某服务化项目的业务增速很是快，在高峰期，数据库 QPS 突破 35000，系统处于高负荷状态。

在高峰期若是同时执行几个全表扫描的 SQL，会形成数据库压力急剧上升，应用超时增多，前端应用超时，用户重试，流量飙升，造成了雪崩效应。

主要缘由在与一些老项目的 SQL 查询性能较差，而且使用的主库，对数据库影响较大。数据库 QPS 过高，可是缓存方案由于人手缘由一直没有落地，慢 SQL 的问题处理优先级应该提高

改进方案

• 针对每一个应用建一个数据库帐号，严格按照规范使用
• 缓存优化方案即时落地，慢 SQL 问题优先处理，集中处理目前已经发现的慢 SQL（查询时间超过 1S）
• 升级数据库配置
• 迁移非核心业务到新的 RDS 实例中去

第二次宕机

因为上一次的宕机缘由未找到，因此这次的宕机是能够预见的。

2018 年 9 月 19 号，仍是同样的"配方"，仍是原来的"味道"。
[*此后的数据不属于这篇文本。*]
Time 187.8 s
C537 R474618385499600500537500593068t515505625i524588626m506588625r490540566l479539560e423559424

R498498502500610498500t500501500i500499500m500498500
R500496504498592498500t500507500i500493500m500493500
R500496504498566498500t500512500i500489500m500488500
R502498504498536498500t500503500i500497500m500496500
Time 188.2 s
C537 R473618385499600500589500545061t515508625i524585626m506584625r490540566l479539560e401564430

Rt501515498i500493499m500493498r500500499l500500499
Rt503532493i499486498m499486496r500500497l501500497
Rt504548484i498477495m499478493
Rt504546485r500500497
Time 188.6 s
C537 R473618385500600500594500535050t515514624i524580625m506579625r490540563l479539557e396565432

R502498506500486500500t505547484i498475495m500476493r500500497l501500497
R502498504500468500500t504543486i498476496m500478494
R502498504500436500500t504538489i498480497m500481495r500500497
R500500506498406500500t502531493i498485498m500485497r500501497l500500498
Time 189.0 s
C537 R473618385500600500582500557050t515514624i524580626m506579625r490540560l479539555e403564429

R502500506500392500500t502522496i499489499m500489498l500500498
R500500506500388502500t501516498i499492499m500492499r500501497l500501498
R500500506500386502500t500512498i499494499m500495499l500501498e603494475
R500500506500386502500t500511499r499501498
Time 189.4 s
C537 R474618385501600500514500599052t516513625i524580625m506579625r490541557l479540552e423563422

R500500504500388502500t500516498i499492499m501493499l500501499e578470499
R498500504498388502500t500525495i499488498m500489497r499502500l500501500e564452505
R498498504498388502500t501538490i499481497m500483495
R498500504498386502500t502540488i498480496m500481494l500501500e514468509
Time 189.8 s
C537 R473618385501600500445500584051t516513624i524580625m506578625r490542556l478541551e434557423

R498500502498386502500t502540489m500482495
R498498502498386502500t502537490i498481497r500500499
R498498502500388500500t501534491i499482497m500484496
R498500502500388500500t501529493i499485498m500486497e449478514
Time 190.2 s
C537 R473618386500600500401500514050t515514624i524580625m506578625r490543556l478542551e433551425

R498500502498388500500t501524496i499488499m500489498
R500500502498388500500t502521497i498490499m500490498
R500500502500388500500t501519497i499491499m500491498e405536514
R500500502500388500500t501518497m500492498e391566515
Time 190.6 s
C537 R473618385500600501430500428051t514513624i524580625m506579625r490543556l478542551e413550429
同一个 RDS，CPU 飙升至 100%，接下来就是拒绝服务，宕机。固然，有了第一次的经验，直接主从切换，在几十秒左右就恢复了全部业务，但仍是严重影响了公司的业务和形象。

缘由分析

恢复业务后，公司紧急召开了紧急事故研究会议，固然，个人级别是参与不了的。公司的高管，高层技术架构、DBA、各个项目的主负责人一块儿进行了会议。

在这次会议中，通过查看各个项目的日志，后台的监控数据，发如今那台 RDS 数据库 CPU 飙升时，有一台 Redis 数据库内存将近 100%，而后急剧降低。联系第一次的宕机状况，也是相似的。

接下来就是联系服务器数据库提供商，将那台 Redis 最近一周的命令所有调用出来，最后发现，在那个时间点运行了一条keys *...*命令。公司的一个工程师执行 keys 模糊的匹配命令是为了清理没用的键，可是没有考虑到keys *进行模糊匹配引起 Redis 锁，形成 Redis 锁住，CPU 飙升，引发了全部调用链路的超时而且卡住，等 Redis 锁的那几秒结束，全部的请求流量所有请求到 RDS 数据库中，使数据库产生了雪崩，使数据库宕机。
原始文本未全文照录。